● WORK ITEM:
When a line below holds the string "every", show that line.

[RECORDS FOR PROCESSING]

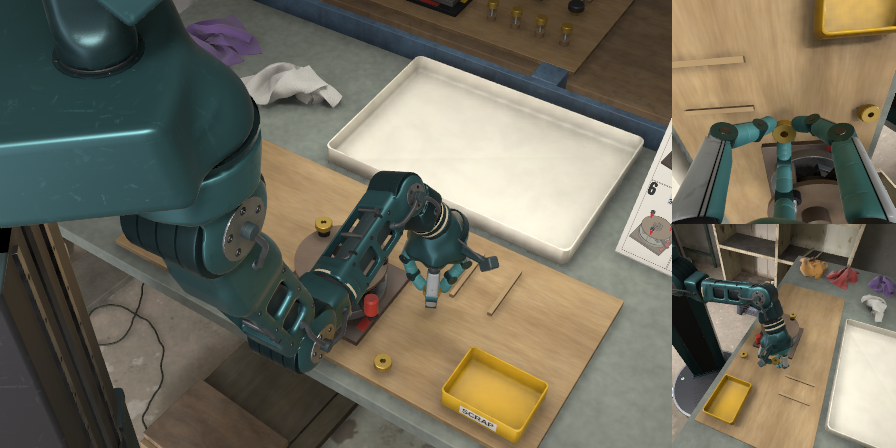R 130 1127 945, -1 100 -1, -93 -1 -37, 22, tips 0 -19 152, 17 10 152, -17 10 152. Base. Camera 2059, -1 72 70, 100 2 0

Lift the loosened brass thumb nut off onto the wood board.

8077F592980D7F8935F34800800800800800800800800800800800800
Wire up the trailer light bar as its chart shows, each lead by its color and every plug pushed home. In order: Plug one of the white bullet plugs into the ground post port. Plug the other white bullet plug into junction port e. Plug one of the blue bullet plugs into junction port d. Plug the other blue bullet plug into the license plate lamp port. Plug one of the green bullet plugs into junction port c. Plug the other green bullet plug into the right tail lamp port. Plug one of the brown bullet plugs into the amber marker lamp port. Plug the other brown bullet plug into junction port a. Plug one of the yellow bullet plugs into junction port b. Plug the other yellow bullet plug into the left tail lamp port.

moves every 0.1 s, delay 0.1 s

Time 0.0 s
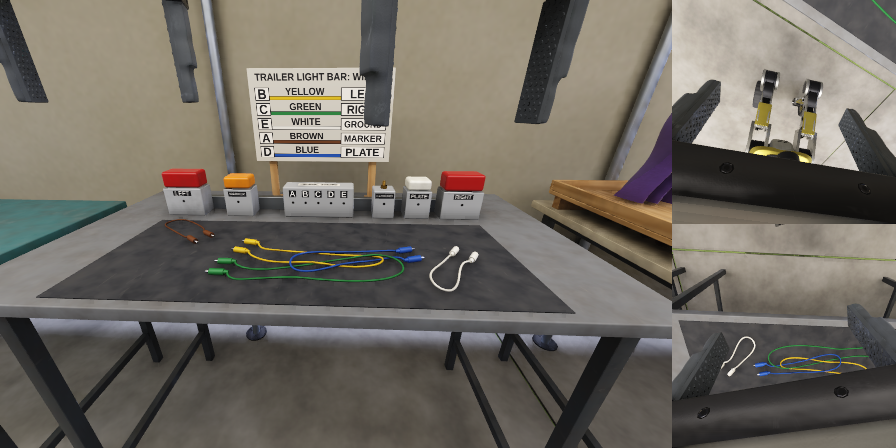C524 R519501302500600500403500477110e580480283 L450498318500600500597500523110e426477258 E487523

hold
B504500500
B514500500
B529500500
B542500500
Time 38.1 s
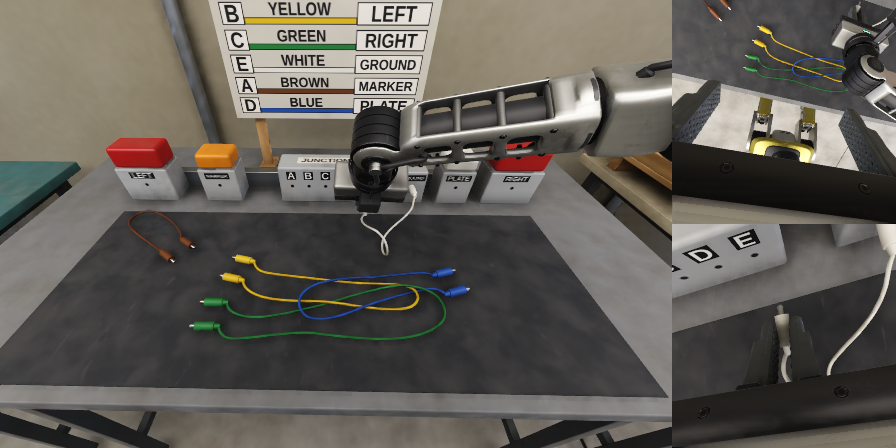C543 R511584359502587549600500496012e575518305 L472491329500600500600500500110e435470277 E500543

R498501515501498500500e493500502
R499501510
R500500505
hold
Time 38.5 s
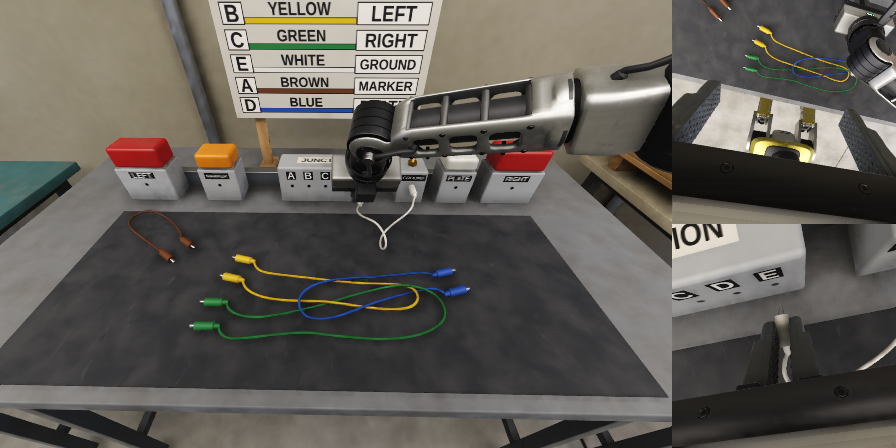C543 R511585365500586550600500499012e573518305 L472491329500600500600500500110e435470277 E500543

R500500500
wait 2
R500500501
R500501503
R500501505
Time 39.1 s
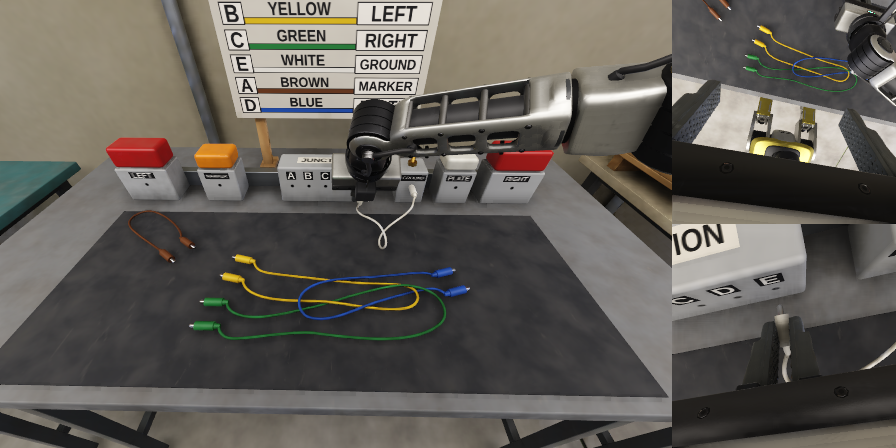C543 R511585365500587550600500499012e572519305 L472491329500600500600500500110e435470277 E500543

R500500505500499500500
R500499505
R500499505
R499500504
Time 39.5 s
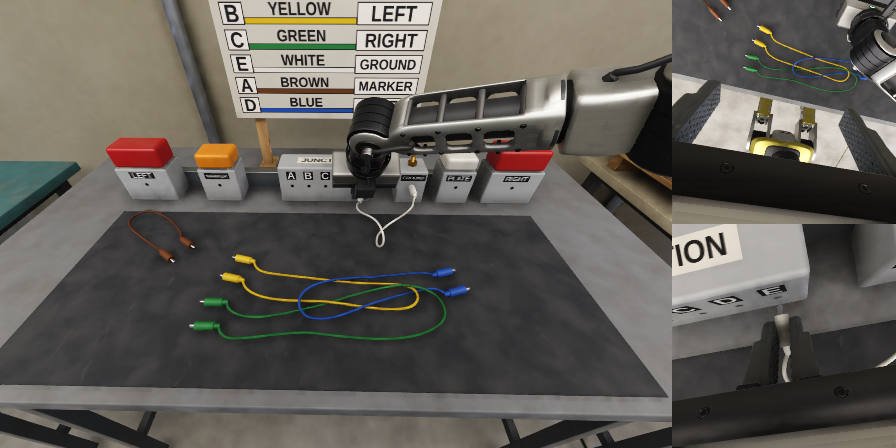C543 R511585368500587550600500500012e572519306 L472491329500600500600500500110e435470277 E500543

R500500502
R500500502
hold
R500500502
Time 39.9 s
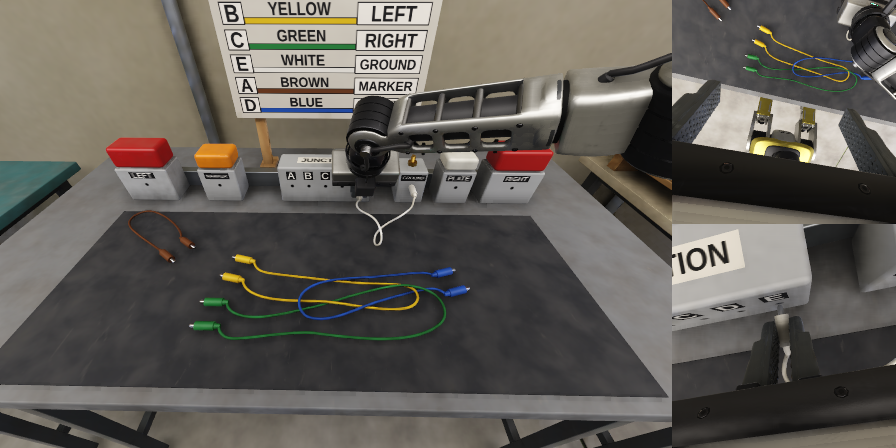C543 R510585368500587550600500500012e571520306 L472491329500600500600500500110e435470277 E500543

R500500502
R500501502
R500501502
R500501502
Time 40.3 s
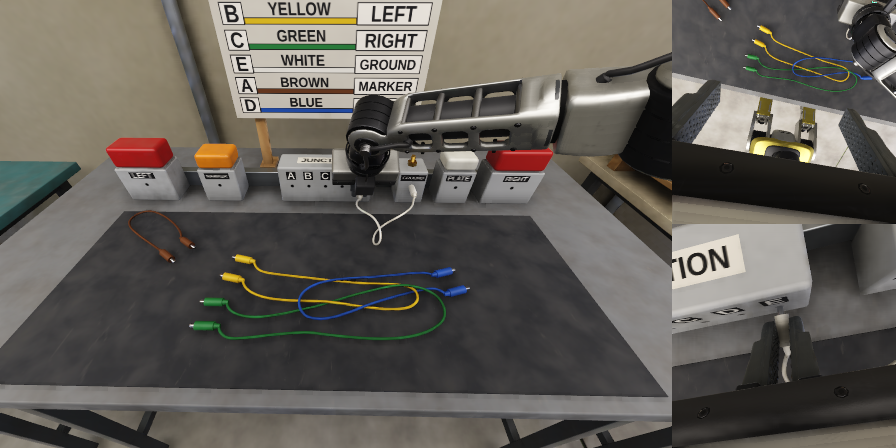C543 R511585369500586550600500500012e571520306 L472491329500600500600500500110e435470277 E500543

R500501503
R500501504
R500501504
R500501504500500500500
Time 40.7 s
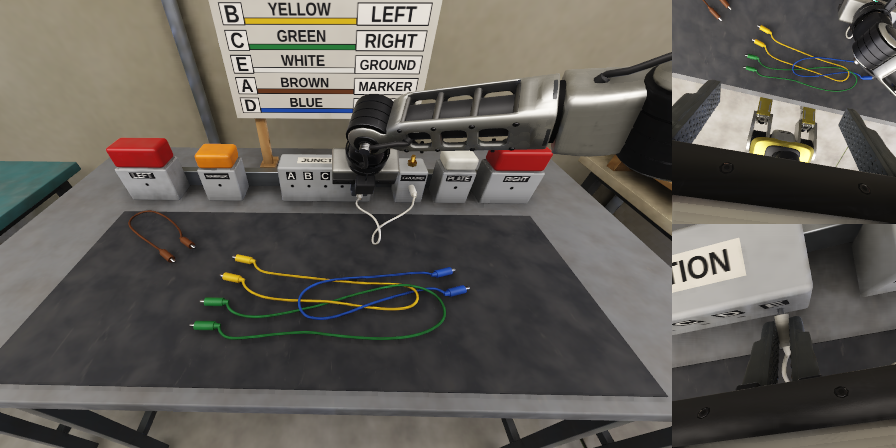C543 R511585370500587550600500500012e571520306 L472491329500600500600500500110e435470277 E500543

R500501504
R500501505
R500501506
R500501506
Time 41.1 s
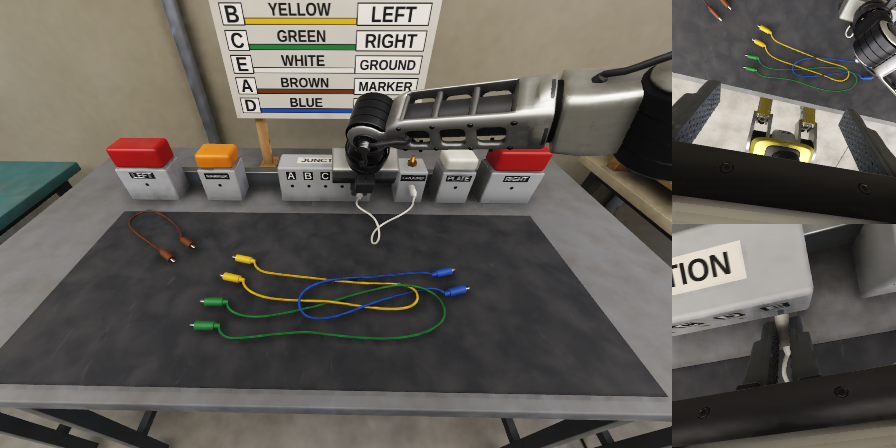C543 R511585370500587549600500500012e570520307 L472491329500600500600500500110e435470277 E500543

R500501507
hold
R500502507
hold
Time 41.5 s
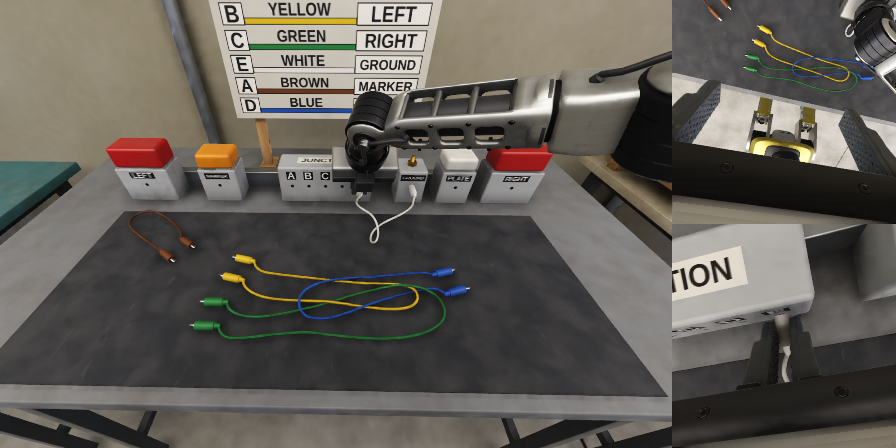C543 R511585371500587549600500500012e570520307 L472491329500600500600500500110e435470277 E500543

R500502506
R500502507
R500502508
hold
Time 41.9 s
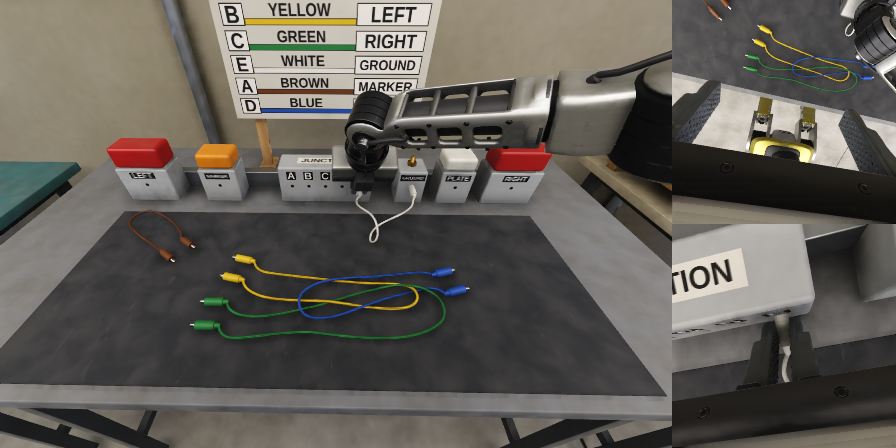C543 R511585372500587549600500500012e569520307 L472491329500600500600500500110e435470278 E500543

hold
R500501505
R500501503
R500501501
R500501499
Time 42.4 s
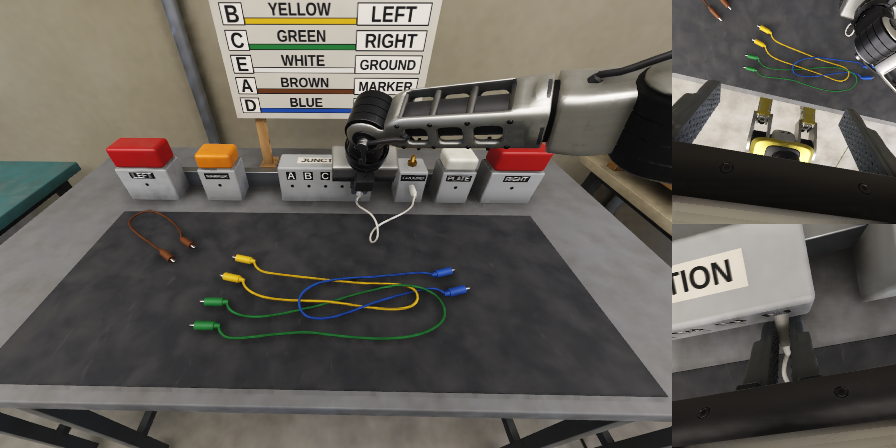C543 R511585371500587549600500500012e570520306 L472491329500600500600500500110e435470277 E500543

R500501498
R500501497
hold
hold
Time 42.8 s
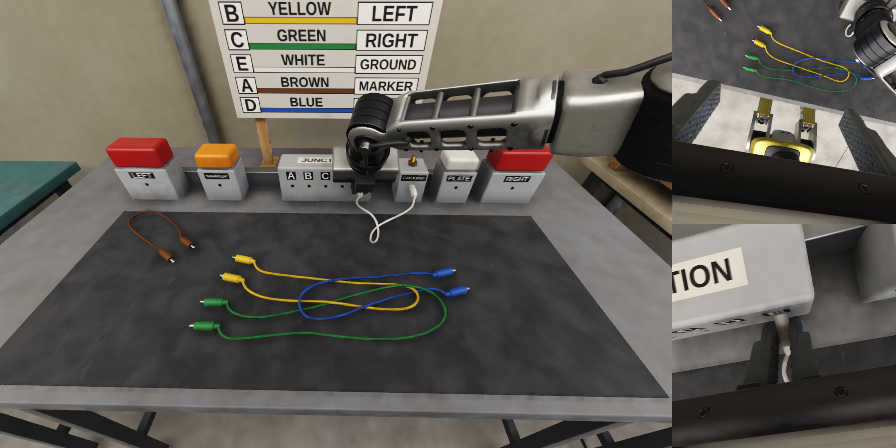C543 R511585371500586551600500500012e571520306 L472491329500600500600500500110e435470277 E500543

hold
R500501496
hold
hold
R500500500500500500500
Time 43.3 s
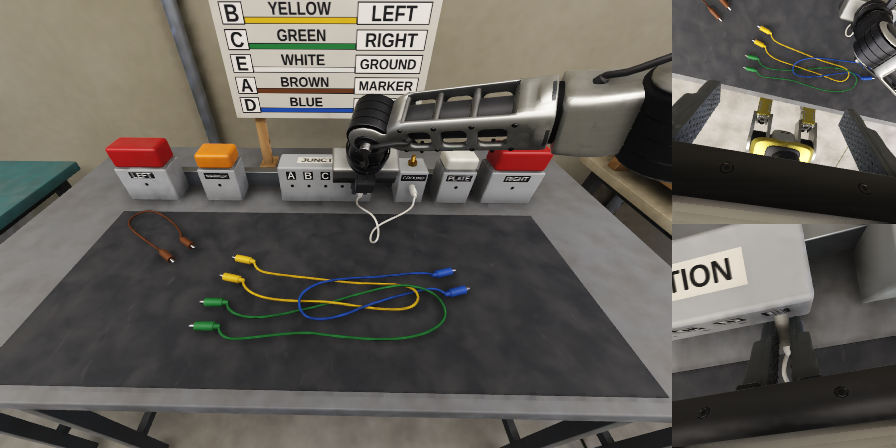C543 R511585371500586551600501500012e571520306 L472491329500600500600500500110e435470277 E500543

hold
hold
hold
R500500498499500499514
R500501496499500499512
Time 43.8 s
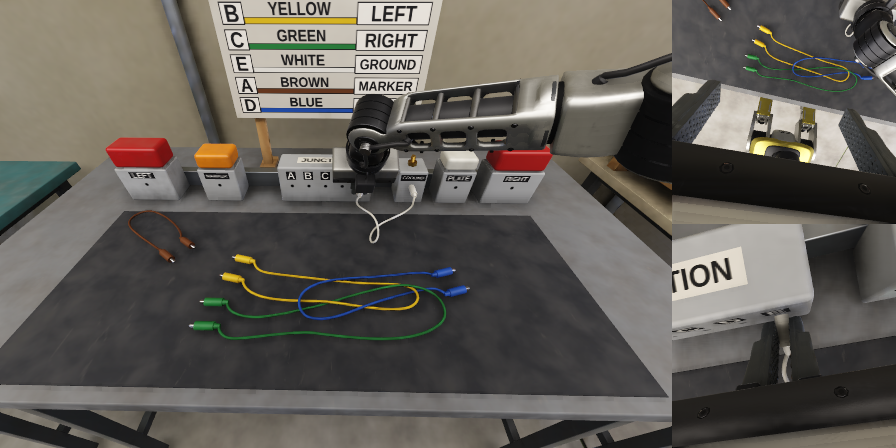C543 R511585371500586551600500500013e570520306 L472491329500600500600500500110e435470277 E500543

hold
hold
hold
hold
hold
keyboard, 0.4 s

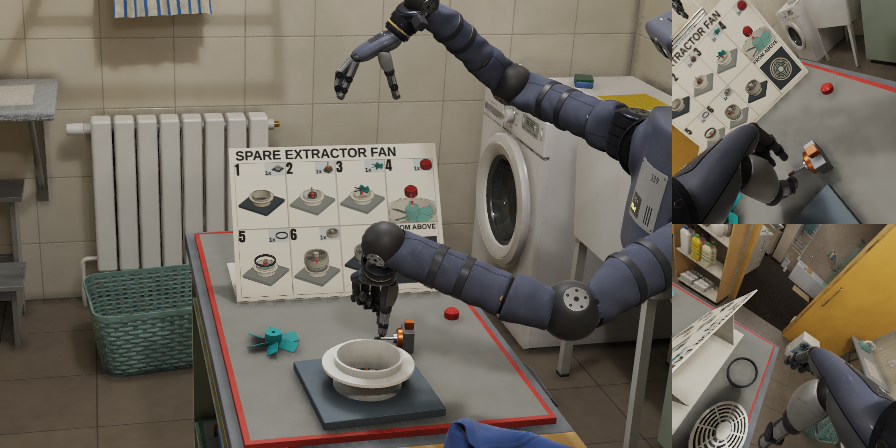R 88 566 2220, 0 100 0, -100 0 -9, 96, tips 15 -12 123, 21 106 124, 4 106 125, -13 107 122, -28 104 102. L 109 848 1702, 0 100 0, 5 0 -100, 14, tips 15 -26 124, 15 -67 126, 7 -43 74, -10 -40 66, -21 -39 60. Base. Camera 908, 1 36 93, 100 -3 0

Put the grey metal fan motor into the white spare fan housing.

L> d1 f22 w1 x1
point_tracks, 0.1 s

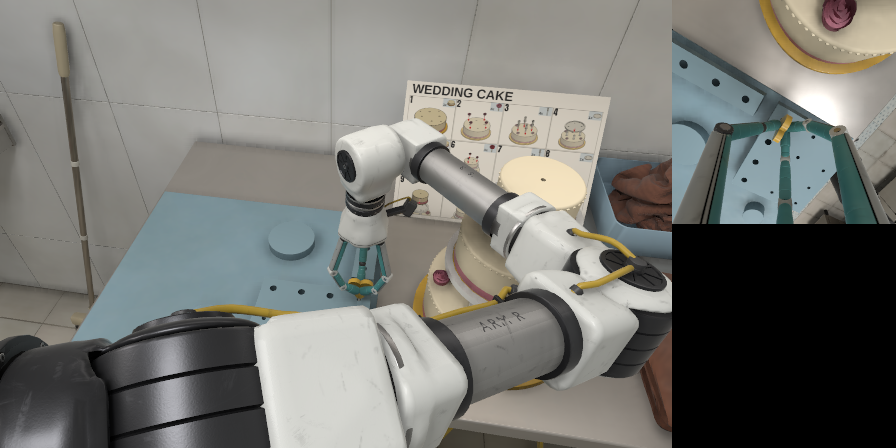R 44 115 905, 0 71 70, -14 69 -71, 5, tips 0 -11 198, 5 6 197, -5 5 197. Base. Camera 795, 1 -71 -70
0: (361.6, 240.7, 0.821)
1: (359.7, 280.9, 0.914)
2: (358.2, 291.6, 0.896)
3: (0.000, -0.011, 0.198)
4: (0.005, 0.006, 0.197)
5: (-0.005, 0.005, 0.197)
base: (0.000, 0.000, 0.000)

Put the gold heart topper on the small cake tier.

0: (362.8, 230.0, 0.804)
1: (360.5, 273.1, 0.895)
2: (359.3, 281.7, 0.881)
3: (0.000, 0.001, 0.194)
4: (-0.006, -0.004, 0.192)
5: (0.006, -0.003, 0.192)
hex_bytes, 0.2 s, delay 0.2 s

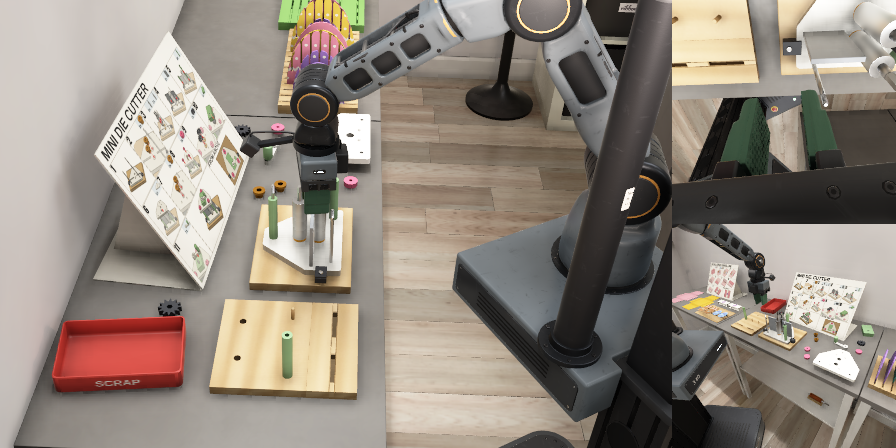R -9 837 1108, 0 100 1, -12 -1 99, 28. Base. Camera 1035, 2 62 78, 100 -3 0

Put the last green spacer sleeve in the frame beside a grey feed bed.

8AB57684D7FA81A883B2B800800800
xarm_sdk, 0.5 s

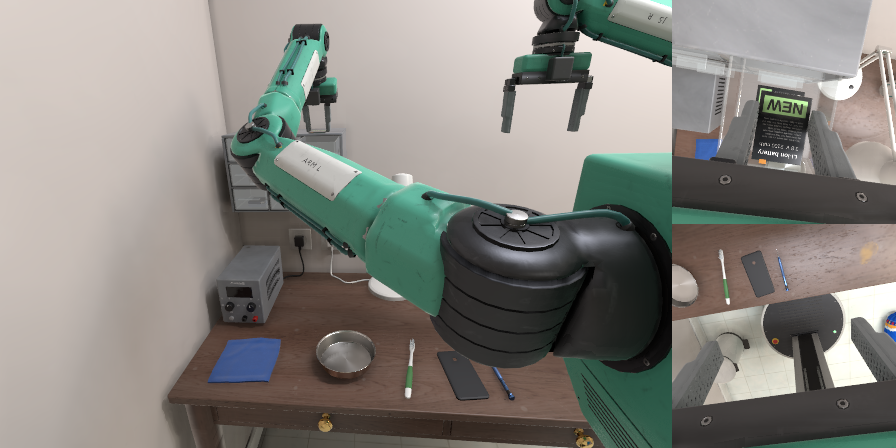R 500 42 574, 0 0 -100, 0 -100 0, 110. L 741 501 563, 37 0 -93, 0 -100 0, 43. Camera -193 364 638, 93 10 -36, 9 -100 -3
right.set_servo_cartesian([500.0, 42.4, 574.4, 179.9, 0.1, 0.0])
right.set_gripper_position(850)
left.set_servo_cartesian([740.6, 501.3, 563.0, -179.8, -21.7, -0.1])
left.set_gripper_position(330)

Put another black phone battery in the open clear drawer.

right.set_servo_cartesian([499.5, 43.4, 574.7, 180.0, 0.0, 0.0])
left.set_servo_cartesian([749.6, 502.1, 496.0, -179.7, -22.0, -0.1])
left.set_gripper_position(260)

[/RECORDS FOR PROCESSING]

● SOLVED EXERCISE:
Wire up the trailer light bar as its chart shows, each lead by its color and every plug pushed home. In order: Plug one of the white bullet plugs into the ground post port. Plug the other white bullet plug into junction port e. Plug one of the blue bullet plugs into junction port d. Plug the other blue bullet plug into the license plate lamp port. Plug one of the green bullet plugs into junction port c. Plug the other green bullet plug into the right tail lamp port. Plug one of the brown bullet plugs into the amber marker lamp port. Plug the other brown bullet plug into junction port a. Plug one of the yellow bullet plugs into junction port b. Plug the other yellow bullet plug into the left tail lamp port.
moves every 0.1 s, delay 0.1 s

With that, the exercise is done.